Pesquisadores apresentam o LuxSQA, um método para Resposta a Perguntas Faladas (SQA) em luxemburguês que aproveita a síntese de fala a partir de texto para gerar dados de treinamento sem exigir grandes corpora gravados por humanos. A abordagem traduz recursos existentes de QA baseados em texto para luxemburguês e sintetiza perguntas faladas usando múltiplos sistemas TTS, que são então pareados com respostas textuais.

  • A equipe treina uma arquitetura eficiente em parâmetros no estilo SLAM, conectando um codificador Whisper congelado a backends de LLM multilíngues congelados por meio de um projetor aprendido e adaptadores LoRA.
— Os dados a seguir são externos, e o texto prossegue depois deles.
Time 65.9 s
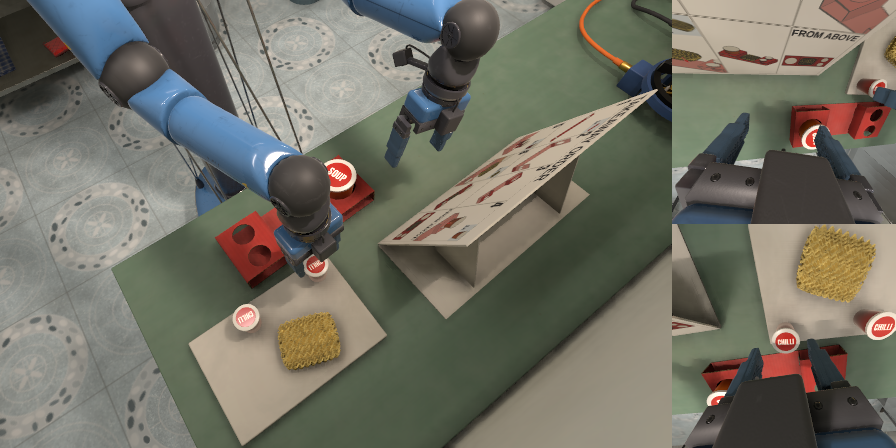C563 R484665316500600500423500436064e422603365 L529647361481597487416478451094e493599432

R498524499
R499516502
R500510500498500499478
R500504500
  • Eles comparam variantes MMS-TTS, Qwen3-TTS e OmniVoice usando corpora de fonte única com cerca de 48k perguntas e uma mistura multi-fonte de aproximadamente 230k perguntas.
  • A avaliação no conjunto de dados LLAMA-LB-Test com condições reais de falantes luxemburgueses mostra que configurações de treinamento sintético multi-fonte e baseadas em design de voz produzem o melhor desempenho de SQA.
  • Os resultados indicam que escores de qualidade TTS sem referência não preveem monotonicamente o desempenho de QA subsequente, sugerindo que a fala sintética deve ser avaliada como dados de treinamento específicos da tarefa, e não apenas quanto à naturalidade.

Este trabalho demonstra que o TTS pode fornecer efetivamente dados de treinamento específicos da tarefa para configurações de SQA com poucos recursos, expandindo o alcance dos métodos LLM de fala além das línguas de alto recurso.